It’s perhaps not the news walkers in the Highlands would want to hear: a rare species of midge previously unknown in Britain has been discovered.
But the good news is, it doesn’t bite.
The find is one of several on the ‘lost world’ Dundreggan conservation estate near Loch Ness, run by Trees for Life.
The discovery of the non-biting midge, Chironomus vallenduuki, by entomologist Peter Chandler last August brings the total of UK biodiversity firsts found at the estate in Glenmoriston in Inverness-shire to 11.
Other key findings during the charity’s 2016 survey season included two rare gnats whose larvae feed on fungi. One of these, Sciophila varia, is only known from four other UK sites. The other, Mycomya nigricornis, is only known in the UK from a handful of Scottish sites and had not been seen since 1990.
Alan Watson Featherstone, Trees for Life’s founder, said: “Dundreggan is a special part of the Caledonian Forest that keeps on revealing beautiful, interesting and rare species.

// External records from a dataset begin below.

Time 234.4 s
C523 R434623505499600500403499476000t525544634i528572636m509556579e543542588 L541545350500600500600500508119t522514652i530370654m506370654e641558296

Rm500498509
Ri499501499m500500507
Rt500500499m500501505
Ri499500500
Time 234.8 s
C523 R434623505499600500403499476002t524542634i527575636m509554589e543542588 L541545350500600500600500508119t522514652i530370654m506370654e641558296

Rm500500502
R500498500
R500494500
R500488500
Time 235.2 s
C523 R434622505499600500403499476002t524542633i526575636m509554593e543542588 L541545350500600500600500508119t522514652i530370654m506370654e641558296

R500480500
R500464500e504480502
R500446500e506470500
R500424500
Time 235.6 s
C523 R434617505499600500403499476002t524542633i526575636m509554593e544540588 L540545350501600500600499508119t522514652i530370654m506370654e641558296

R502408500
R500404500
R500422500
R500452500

“The surprisingly rich wealth of life in this corner of the Highlands highlights the importance of concerted conservation action to protect and restore Scotland’s wild places.”
Members of the public can volunteer to help plant half a million trees at Dundreggan as part of Trees for Life’s restoration of the Caledonian Forest. The charity’s rewilding activity also includes working for the return of rare woodland wildlife and plants, and carrying out scientific research and education programmes.
Mr Featherstone said: “Our latest discoveries add to an already remarkable range of rare and endangered species found at Dundreggan – some of which were previously unknown in the UK or Scotland, or which were feared to be extinct.”
The charity found two parasitic wasps for which there are very few Scottish records and, for the first time in Scotland north of the River Tay, a pseudoscorpion called the knotty shining claw.
A micro-moth, the small barred longhorn Adela croesella – only documented at three other locations in Scotland, and never before this far north – was found by volunteer Richard Davidson.
Mr Davidson had been taking part in one of Trees for Life’s volunteer conservation weeks at Dundreggan when he found the moth.
Those of an itchy disposition may want to avoid the area, where new species for the UK discovered on the bug-haven estate in recent years include three sawflies, an aphid two aphid parasitoids, three fungus gnats, and a mite.
Dundreggan has also revealed the second-ever British record of a waxfly species, a golden horsefly only seen once before in Scotland since 1923 and the juniper shieldbug, thought to be the first Highlands record.
In total, more than 3,300 species have now been recorded at the forest restoration site. At least 68 of these are priority species for conservation.
Anyone interested in volunteering at the site can find details on the charity’s website.